The Toyota Group (トヨタグループ, Toyota Gurūpu) is a group of companies that have supplier, vendor and investment relationships with Toyota Industries and Toyota Motor vehicle manufacturing facilities. It is similar to a keiretsu in that no particular entity has outright control over the entire group, although unlike most keiretsu it does not contain a major bank.

== Major group companies ==
There are 18 major companies that make up the Toyota Group:

| Group company | Established | Products |
|---|---|---|
| Toyota Industries | 1926 | manufactures textile machinery (looms), forklifts, automotive components, and other equipment |
| Toyota Motor | 1937 | manufactures vehicles |
| Aichi Steel | 1940 | manufactures automotive steel; 30% owned by Toyota Industries and Toyota Motor |
| JTEKT | 2006 | manufactures machine tools, auto parts; formed by the merger of Koyo Seiko (1921) and Toyoda Machine Works (1941) |
| Toyota Auto Body | 1945 | manufactures vehicles, parts and auto bodies; 100% owned by Toyota Motor |
| Toyota Tsusho | 1946 | trading company (sogo shosha) supporting global operations of Toyota Group companies; 33% owned by Toyota Industries and Toyota Motor |
| Aisin | 1949 | manufactures automotive components; 30% owned by Toyota Industries and Toyota Motor |
| Denso | 1949 | manufactures automotive components; Toyota Motor owns 24.55%, Toyota Industries owns 8.74% |
| Toyota Boshoku | 1918 | original Toyota company; manufactures auto parts and textiles |
| Towa Real Estate | 1953 | commercial real estate developer in Nagoya area |
| Toyota Central R&D Labs | 1960 | performs research and development for other Toyota Group companies |
| Toyota Motor East Japan | 2012 | manufactures vehicles and parts |
| Toyoda Gosei | 1949 | manufactures automotive components; 43% owned by Toyota Motor |
| Daihatsu | 1907 | manufactures compact automobiles; 100% owned by Toyota Motor since 2016 |
| Toyota Housing Corporation | 2003 | residential construction |
| Toyota Motor Kyushu | 1991 | Lexus cars, engines, and hybrid systems |
| Woven by Toyota | 2021 | vehicle software, automated driving, Woven City |

==Affiliates or partially owned subsidiaries==

- Kyoho kai group – Auto parts company – 211 companies.
- Kyouei kai group – Logistic/facility company – 123 companies.
- KDDI (Toyota owns 11.09% of the company)
- Nagoya Broadcasting Network (Toyota owns 34.6% and is the largest single shareholder in the company; 36.9% of the stock are directly and indirectly (through TV Asahi Holdings Corporation) owned by Asahi Shimbun, making it the largest corporate group shareholder)
- Subaru Corporation, manufacturer of Subaru automobiles. (Toyota owns 20% and is the largest single shareholder in the company)
- Mazda (Toyota owns 5.05% of the company)
- Suzuki (Toyota owns 4.9% of the company)
- Isuzu (Toyota owns 4.6% of the company)
- Misawa Homes Holdings, Inc. (Toyota owns 13.4% of the company)
- Primearth EV Energy Co – a joint venture between Toyota and Panasonic (1996 to present)
- Toyota Canada – a joint venture between Toyota (51%) and Mitsui & Co (49%) (1964 to present)
- Yamaha (Toyota owns 3.8% of the company)
- Panasonic (Toyota owns 2.8% of the company)
- Nippon Telegraph & Telephone (Toyota owns 2.09% of the company)
- MS&AD Insurance Group (Toyota owns 8.88% and is the largest single shareholder in the company)
- Fuji Pharma Co., Ltd.
- Archion, the combination of Fuso and Hino. (Toyota owns 25% of the company)

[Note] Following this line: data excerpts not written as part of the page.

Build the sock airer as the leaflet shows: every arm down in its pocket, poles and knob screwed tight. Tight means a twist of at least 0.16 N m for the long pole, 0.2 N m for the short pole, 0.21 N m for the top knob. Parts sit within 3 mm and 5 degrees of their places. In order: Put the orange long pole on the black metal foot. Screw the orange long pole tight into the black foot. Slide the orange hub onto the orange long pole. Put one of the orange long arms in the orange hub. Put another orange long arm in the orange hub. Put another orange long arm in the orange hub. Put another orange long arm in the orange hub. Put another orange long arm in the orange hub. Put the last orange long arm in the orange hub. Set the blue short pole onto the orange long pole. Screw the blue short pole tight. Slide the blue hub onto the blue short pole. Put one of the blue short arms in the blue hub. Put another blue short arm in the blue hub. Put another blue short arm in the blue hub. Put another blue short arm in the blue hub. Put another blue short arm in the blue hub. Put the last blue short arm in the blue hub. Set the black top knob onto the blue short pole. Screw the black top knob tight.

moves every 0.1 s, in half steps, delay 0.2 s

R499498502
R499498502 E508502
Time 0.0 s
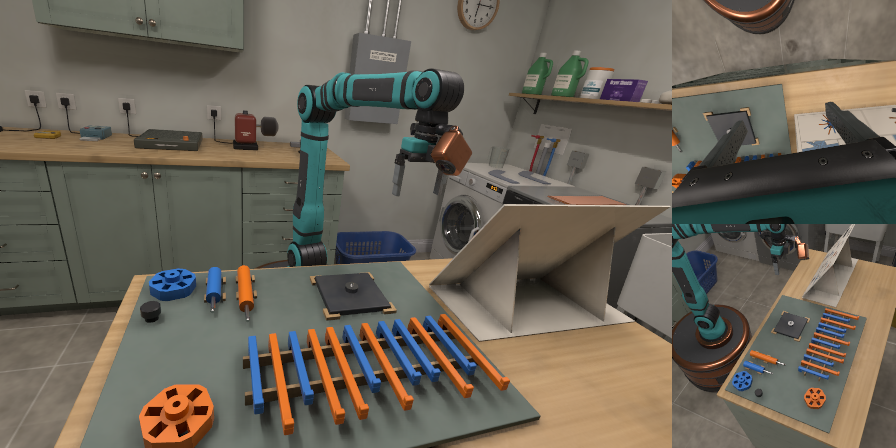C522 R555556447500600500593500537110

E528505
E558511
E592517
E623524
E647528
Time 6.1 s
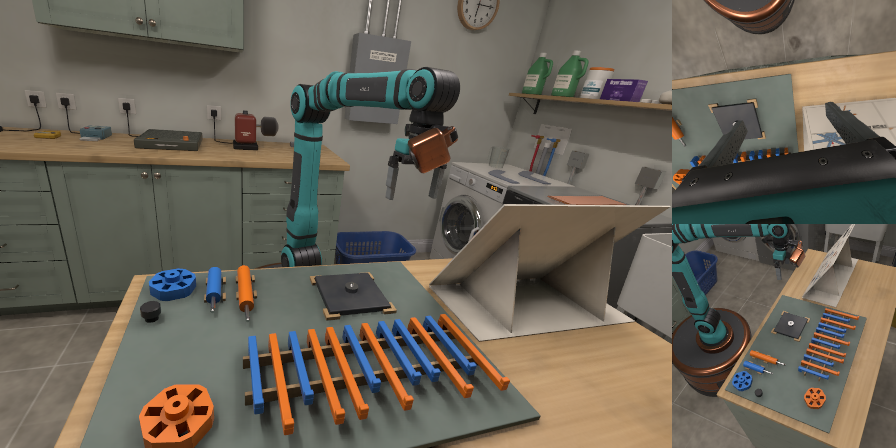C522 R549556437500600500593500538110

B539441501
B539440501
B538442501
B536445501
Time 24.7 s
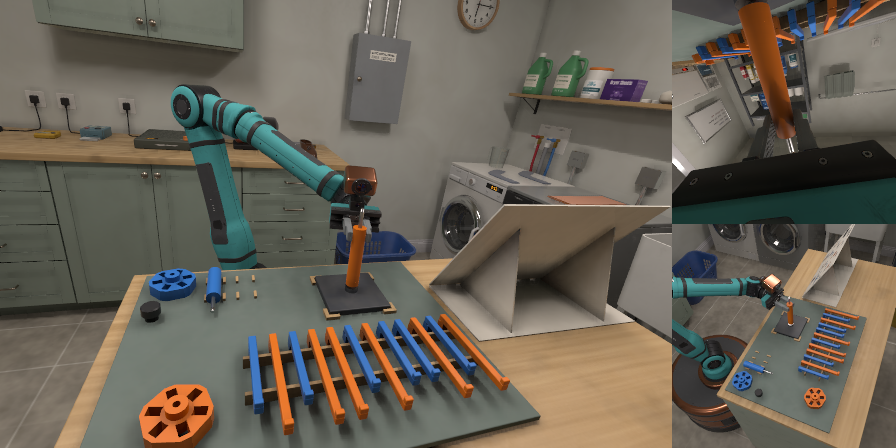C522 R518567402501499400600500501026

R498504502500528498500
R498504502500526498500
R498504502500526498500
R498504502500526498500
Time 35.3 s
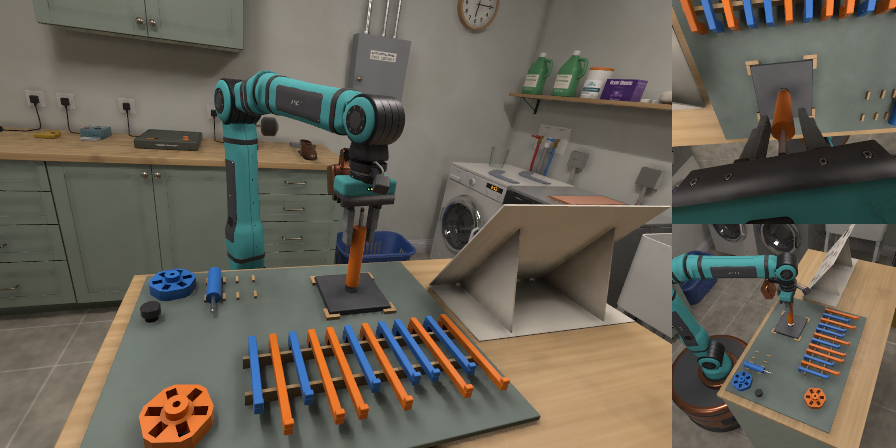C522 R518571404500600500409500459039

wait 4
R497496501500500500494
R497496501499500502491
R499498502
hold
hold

==Former group companies==

- Hino – Toyota owned 50.1% from 2001 to 2026. Hino is now part of Archion.
- NUMMI – a joint venture between Toyota and General Motors (1984 to 2010).
- United Australian Automobile Industries – a joint venture between Toyota Australia and Holden (1989 to 1996).
- Tesla – Toyota owned 1.43% (2010 to 2016).